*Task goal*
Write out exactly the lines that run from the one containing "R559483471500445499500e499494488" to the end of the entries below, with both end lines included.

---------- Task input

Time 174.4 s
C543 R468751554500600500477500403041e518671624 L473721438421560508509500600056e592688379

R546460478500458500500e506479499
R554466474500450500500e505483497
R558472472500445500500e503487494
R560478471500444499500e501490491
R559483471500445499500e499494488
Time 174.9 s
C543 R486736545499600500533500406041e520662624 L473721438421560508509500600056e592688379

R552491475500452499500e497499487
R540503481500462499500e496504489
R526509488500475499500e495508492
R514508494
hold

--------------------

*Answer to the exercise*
R559483471500445499500e499494488
Time 174.9 s
C543 R486736545499600500533500406041e520662624 L473721438421560508509500600056e592688379

R552491475500452499500e497499487
R540503481500462499500e496504489
R526509488500475499500e495508492
R514508494
hold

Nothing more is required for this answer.